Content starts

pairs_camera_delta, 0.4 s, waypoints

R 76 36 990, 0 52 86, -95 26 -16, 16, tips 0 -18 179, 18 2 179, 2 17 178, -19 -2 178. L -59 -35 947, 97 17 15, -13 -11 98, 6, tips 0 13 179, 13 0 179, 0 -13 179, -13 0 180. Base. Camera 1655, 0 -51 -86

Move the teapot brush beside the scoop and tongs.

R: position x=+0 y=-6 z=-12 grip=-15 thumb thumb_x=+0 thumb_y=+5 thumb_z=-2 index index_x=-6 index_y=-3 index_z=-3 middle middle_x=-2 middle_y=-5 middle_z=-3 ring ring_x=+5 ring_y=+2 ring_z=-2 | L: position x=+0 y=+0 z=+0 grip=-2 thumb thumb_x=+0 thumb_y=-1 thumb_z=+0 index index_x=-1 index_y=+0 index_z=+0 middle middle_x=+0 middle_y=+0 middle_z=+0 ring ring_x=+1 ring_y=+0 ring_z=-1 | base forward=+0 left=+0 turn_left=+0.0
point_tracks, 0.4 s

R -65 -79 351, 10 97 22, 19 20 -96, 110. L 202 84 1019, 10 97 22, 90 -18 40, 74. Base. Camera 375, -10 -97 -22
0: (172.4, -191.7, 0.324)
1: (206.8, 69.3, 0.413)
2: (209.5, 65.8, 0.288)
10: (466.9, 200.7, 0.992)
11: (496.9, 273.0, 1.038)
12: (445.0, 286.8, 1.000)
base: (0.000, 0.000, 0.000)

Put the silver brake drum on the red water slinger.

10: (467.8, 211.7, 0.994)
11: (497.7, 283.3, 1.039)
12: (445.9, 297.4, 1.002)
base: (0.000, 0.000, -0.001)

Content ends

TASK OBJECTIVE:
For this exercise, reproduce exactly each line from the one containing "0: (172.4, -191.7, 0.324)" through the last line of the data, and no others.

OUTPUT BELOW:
0: (172.4, -191.7, 0.324)
1: (206.8, 69.3, 0.413)
2: (209.5, 65.8, 0.288)
10: (466.9, 200.7, 0.992)
11: (496.9, 273.0, 1.038)
12: (445.0, 286.8, 1.000)
base: (0.000, 0.000, 0.000)

Put the silver brake drum on the red water slinger.

10: (467.8, 211.7, 0.994)
11: (497.7, 283.3, 1.039)
12: (445.9, 297.4, 1.002)
base: (0.000, 0.000, -0.001)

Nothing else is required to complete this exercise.